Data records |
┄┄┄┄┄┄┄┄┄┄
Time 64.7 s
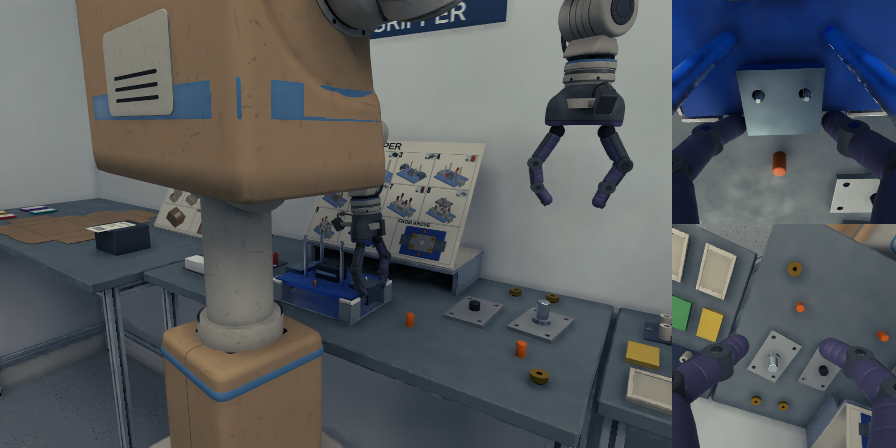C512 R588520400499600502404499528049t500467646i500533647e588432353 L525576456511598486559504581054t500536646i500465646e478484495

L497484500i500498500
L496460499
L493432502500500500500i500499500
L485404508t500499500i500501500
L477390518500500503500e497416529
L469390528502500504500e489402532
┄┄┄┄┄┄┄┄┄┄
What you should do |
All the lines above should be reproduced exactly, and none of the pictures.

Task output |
Time 64.7 s
C512 R588520400499600502404499528049t500467646i500533647e588432353 L525576456511598486559504581054t500536646i500465646e478484495

L497484500i500498500
L496460499
L493432502500500500500i500499500
L485404508t500499500i500501500
L477390518500500503500e497416529
L469390528502500504500e489402532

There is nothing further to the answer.